Con questo freddo mi merito un Vin Brulè


Non so voi ma io, come si dice a Roma, con questo freddo sto battendo le brocche e il miglior modo di scaldarsi con un bicchiere in mano è rappresentato dal Vin Brulè, una bevanda calda a base di vino rosso (brulè significa infatti vino bruciato) che ha davvero molte proprietà benefiche: è corroborante, riscaldante e disinfettante, molto utile per i malanni di stagione. Ma non solo! Poeticamente il Vin Brulè ha il potere di riscaldare anche gli animi; molti infatti gli artisti di strada che negli anni passati sulle strade parigine si accompagnavano ad un bicchiere di caldo vino dolce.


Le origini del Vin Brulè si perdono nella notte dei tempi visto che ho scoperto che non è altro che un derivato del Conditum Paradoxum, un vino speziato romano la cui antica ricetta è stata trascritta nelle pagine del Re Coquinaria di Apicio.

I. CONDITVM PARADOXVM:
Conditi paradoxi compositio: mellis pondo XV in aeneum vas mittuntur, praemissis vini sextariis duobus, ut in coctura mellis vinum decoquas. quod igni lento et aridis lignis calefactum, commotum ferula dum coquitur, si effervere coeperit, vini rore compescitur , praeter quod subtracto igni in se redit. cum perfrixerit, rursus accenditur. hoc secundo ac tertio fiet, ac tum demum remotum a foco post pridie despumatur. tum ‹mittes› piperis uncias IV iam triti, masticis scripulos III, folii et croci dragmae singulae, dactilorum ossibus torridis quinque, isdemque dactilis vino mollitis, intercedente prius suffusione vini de suo modo ac numero, ut tritura lenis habeatur. his omnibus paratis supermittis vini lenis sextaria XVIII. carbones perfecto aderunt [duo milia]. 

Ecco la traduzione:

“Siano versati in un vaso di bronzo un quarto di vino e due cucchiai di miele, in modo che, mentre il miele bolle, il vino diminuisca di volume. Scaldalo a fuoco lento; gira il tutto finchè prenderà il bollore; quando comincerà a salire, trattienilo versando altro vino. Una volta freddo fallo scaldare di nuovo. Ripeti per altre due volte. Il giorno dopo lo schiumerai. Aggiungi allora 120g di pepe, poco pistacchio, cannella e zafferano, cinque ossi arrostiti di datteri; trita cinque datteri che dal giorno precedente avrai posto nel vino per farli ammorbidire. Fatto ciò versa due litri circa di vino giovane”.

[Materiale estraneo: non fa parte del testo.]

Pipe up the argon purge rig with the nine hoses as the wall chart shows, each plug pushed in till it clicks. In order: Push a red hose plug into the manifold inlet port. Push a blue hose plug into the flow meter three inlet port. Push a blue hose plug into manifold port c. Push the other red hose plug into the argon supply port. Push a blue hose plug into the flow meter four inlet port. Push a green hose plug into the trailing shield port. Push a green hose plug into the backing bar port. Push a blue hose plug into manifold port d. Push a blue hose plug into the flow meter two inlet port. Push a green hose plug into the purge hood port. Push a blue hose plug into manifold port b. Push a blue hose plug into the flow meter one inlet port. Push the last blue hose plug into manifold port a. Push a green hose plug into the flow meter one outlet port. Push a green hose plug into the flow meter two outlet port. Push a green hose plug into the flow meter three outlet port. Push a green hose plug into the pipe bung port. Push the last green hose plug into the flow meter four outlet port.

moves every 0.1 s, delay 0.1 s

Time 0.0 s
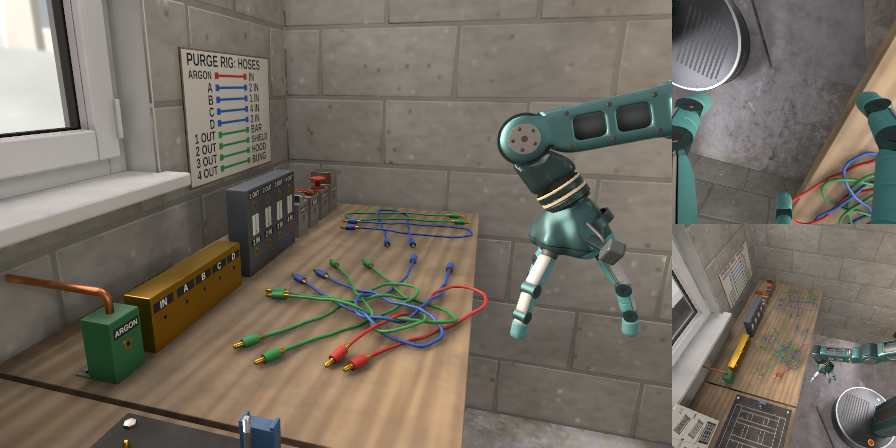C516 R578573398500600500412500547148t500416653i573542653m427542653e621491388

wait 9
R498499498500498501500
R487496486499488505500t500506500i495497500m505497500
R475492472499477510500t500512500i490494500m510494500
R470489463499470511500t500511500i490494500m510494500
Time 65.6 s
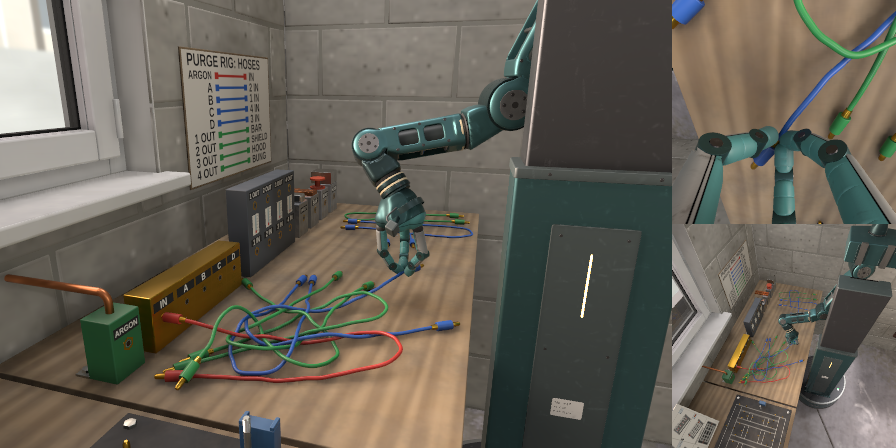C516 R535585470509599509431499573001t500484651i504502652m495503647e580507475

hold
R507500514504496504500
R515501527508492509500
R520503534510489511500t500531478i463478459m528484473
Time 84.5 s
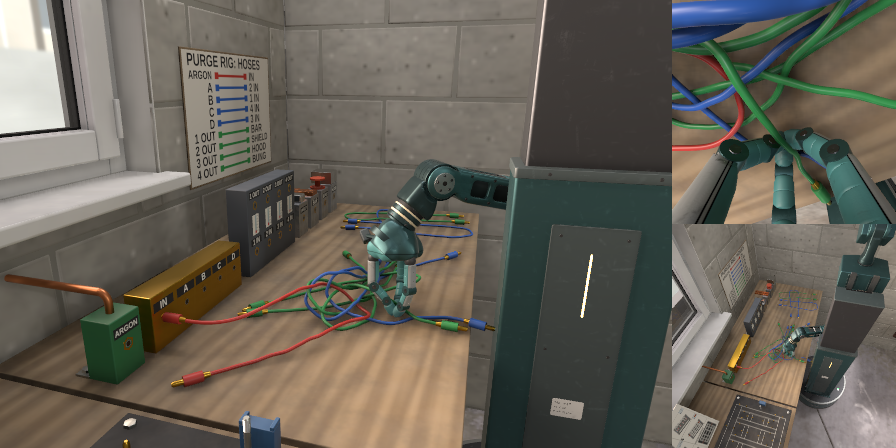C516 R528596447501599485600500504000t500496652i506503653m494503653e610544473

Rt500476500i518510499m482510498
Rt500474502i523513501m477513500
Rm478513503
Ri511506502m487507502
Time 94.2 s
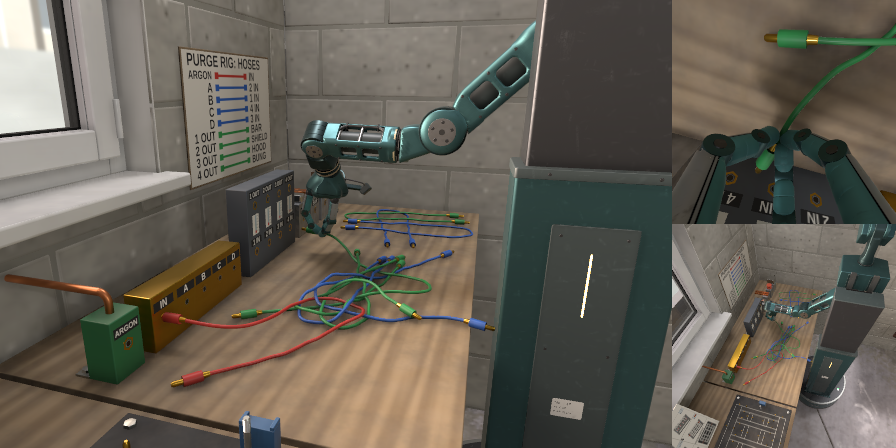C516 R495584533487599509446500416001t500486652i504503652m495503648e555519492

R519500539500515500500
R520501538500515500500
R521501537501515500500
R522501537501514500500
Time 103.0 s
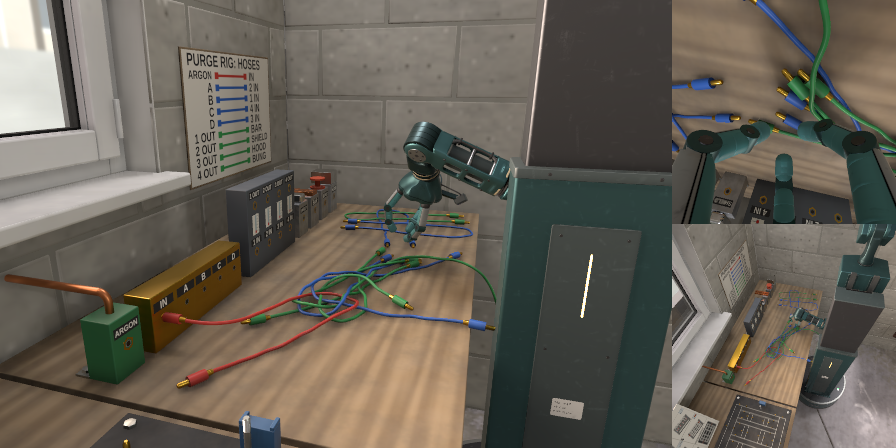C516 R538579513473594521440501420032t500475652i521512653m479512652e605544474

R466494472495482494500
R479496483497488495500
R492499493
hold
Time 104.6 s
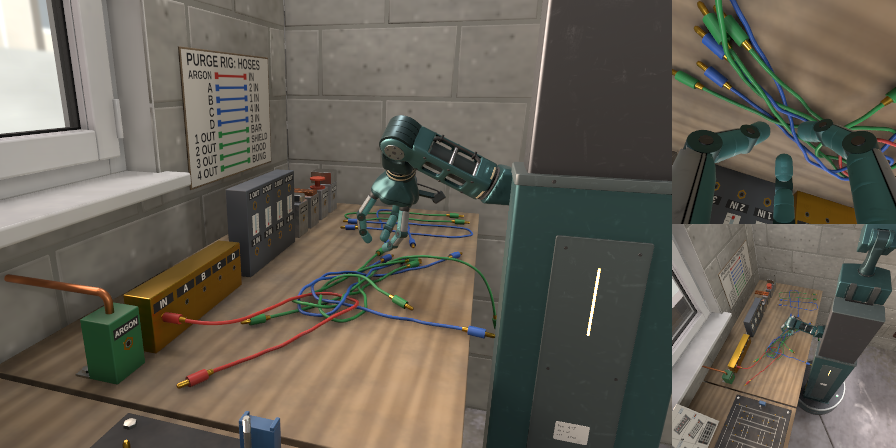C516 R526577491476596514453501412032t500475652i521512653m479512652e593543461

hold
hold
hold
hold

Il sito di cucina Giallo Zafferano ci insegna come fare un ottimo Vin Brulè moderno:

Per preparare il vin brulè preparate tutte le spezie che vi serviranno per la preparazione, quindi tagliate sottilmente la scorza del limone e dell'arancia, senza prendere anche la parte bianca, che renderebbe amara la preparazione (2). In un tegame di acciaio dai bordi non troppo alti, versate lo zucchero (3)


unite la scorza degli agrumi, le spezie (4-5) e in ultimo versate il vino rosso corposo (6)
Ponete la pentola sul fuoco e portate lentamente ad ebollizione: fate bollire a fuoco basso per 5 minuti mescolando fino al completo scioglimento dello zucchero (7); a questo punto avvicinate una fiamma alla superficie del vino, facendo molta attenzione a non scottarvi: l’alcol contenuto nel vino prenderà fuoco, e voi dovete lasciarlo fiammeggiante fino al completo spegnimento (8)


Quando il fuoco si sarà spento, filtrate il vin brulè con un colino a maglie fittissime e servitelo fumante (9).

Il tasso alcolico minimo del vin brulè è del 7%. Chiaramente da un vino di bassa qualità non deriverà un vin brulè troppo buono. Per questo è sempre meglio usare del vino di ottima qualità, speziarlo e non addolcirlo troppo.
Come alternativa per i bambini e gli astemi, viene servito presso tutti i mercatini di Natale anche del succo di mela caldo, anch’esso speziato con la cannella e i chiodi di garofano.